New Scottish fossil sheds light on the origins of lizards

Artist reconstruction of ancient lizard - Artistic reconstruction of the fossil
Artist reconstruction of ancient lizard - Artistic reconstruction of the fossil squamate, Bellairsia gracilis, basking on a dinosaur footprint. Artwork by Dr Elsa Panciroli.

A fossil discovery from Scotland has provided new information on the early evolution of lizards, during the time of the dinosaurs, reports a study involving UCL researchers.

The tiny skeleton discovered on the Isle of Skye, called Bellairsia gracilis, is only 6 cm long and dates from the Middle Jurassic, 166 million years ago. The exceptional new fossil comprises a near-complete skeleton in life-like articulation, missing only the snout and tail. This makes it the most complete fossil lizard of this age anywhere in the world.

Bellairsia has a mixture of ancestral and modern features in its skeleton, providing evidence of what the ancestor of today’s lizards (which are part of the wider animal group known as ’squamates’) might have looked like.

The research, a joint project between researchers at UCL and the universities of Warsaw and Oxford, is reported in the journal Nature. First author Dr Mateusz Talanda, who led the work while based in UCL Cell & Developmental Biology before moving back to the University of Warsaw, said: "This little fossil lets us see evolution in action. In palaeontology you rarely have the opportunity to work with such complete, well-preserved fossils coming from a time about which we know so little."

The fossil was found in 2016 by a team led by Oxford University and National Museums Scotland. It is one of several new fossil discoveries from the island, including early amphibians and mammals, which are revealing evolution of important animal groups that persist to the present day.

Dr Talanda commented: "Bellairsia has some modern lizard features, like traits related to cranial kinesis - that’s the movement of the skull bones in relation to one another. This is an important functional feature of many living squamates."

Co-author Dr Elsa Panciroli (Oxford University Museum of Natural History and National Museums Scotland) who discovered the fossil, said: "It was one of the first fossils I found when I began working on Skye. The little black skull was poking out from the pale limestone, but it was so small I was lucky to spot it.

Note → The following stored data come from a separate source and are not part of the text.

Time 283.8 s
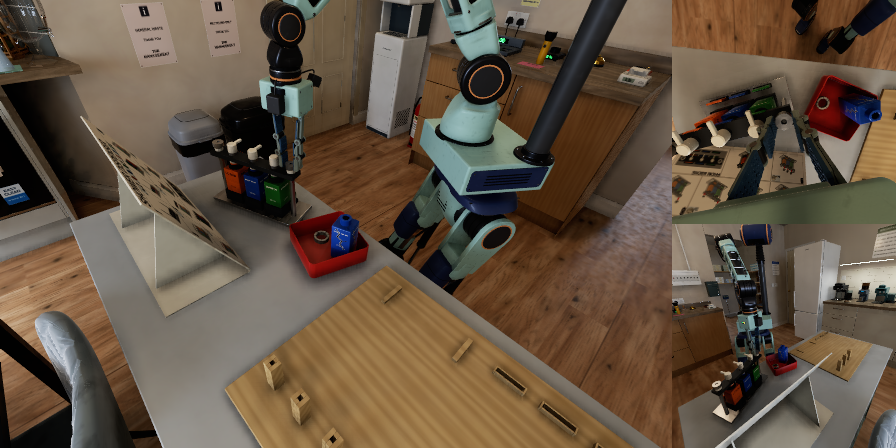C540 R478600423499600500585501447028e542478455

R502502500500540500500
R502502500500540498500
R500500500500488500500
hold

Looking closer I saw the tiny teeth, and realised I’d found something important, but we had no idea until later that almost the whole skeleton was in there."

Squamates are the living group that includes lizards and snakes, comprising more than 10,000 species today, making them one of the most species-rich living vertebrate animal groups. They include animals as diverse as snakes, chameleons, and geckos, found around the world. The group is characterised by numerous specialised features of the skull and rest of the skeleton.

Although the earliest origins of squamates are known to lie 240 million years ago in the Triassic, a lack of fossils from the Triassic and Jurassic has made their early evolution and anatomy difficult to trace.

Analysing the new fossil alongside living and extinct fossil squamates confirms Bellairsia belongs to the ’stem’ of the squamate family tree. This means that it split from other lizards just before the origin of modern groups. The research also supports the finding that geckos are a very early branching lineage, and that the enigmatic fossil Oculudentavis, previously suggested to be a dinosaur, is also a stem squamate.

To study the specimen, the team used X-ray computed tomography (CT) which, like medical CT, allows for non-invasive 3D imaging. This allowed the researchers to image the entire fossil, even though most of the specimen is still hidden by surrounding rock. Whereas medical scanners work at the millimetre scale, the Oxford University CT scanner revealed details down to a few tens of micrometres.

Parts of the skeleton were then imaged in even greater detail, including the skull, hindlimbs and pelvis, at the European Synchrotron (ESRF, Grenoble, France). The intensity of the synchrotron beam permits a resolution of 4 micrometres, revealing details of the smallest bones in the skeleton.

Co-author Professor Roger Benson (Department of Earth Sciences, University of Oxford) said: "Fossils like this Bellairsia specimen have huge value in filling gaps in our understanding of evolution and the history of life on Earth. It used to be almost impossible to study such tiny fossils like this, but this study shows the power of new techniques including CT scanning to image these non-destructively and in great detail."

Co-author Professor Susan Evans (UCL Cell & Developmental Biology), who first described and named Bellairsia from a few jaw and skull bones from Oxfordshire 25 years ago, added: "It is wonderful to have a complete specimen of this tantalising little lizard, and to see where it fits in the evolutionary tree. Through fossils like Bellairsia we are gaining a better understanding of early lizard anatomy. Angus Bellairs, the lizard embryologist after which Bellairsia was originally named, would have been delighted."

The study involved researchers from UCL, University of Warsaw, the University of Oxford, Oxford University Museum of Natural History, the European Synchrotron Radiation Facility, the Natural History Museum in London and National Museums of Scotland. Funding was provided by the Ministry of Science and Higher Education, Poland. The John Muir Trust provided access to the Elgol Coast Site of Special Scientific Interest, and NatureScot granted permits for fossil collection.